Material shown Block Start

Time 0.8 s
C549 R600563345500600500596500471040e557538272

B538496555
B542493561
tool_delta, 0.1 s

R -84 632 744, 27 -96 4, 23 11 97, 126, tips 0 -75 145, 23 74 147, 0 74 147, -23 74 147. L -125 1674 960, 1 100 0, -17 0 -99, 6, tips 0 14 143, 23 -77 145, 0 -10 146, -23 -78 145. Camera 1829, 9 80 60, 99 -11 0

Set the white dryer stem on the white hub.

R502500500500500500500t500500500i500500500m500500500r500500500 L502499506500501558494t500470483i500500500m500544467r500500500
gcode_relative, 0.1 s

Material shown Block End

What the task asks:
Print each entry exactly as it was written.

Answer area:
Time 0.8 s
C549 R600563345500600500596500471040e557538272

B538496555
B542493561
tool_delta, 0.1 s

R -84 632 744, 27 -96 4, 23 11 97, 126, tips 0 -75 145, 23 74 147, 0 74 147, -23 74 147. L -125 1674 960, 1 100 0, -17 0 -99, 6, tips 0 14 143, 23 -77 145, 0 -10 146, -23 -78 145. Camera 1829, 9 80 60, 99 -11 0

Set the white dryer stem on the white hub.

R502500500500500500500t500500500i500500500m500500500r500500500 L502499506500501558494t500470483i500500500m500544467r500500500
gcode_relative, 0.1 s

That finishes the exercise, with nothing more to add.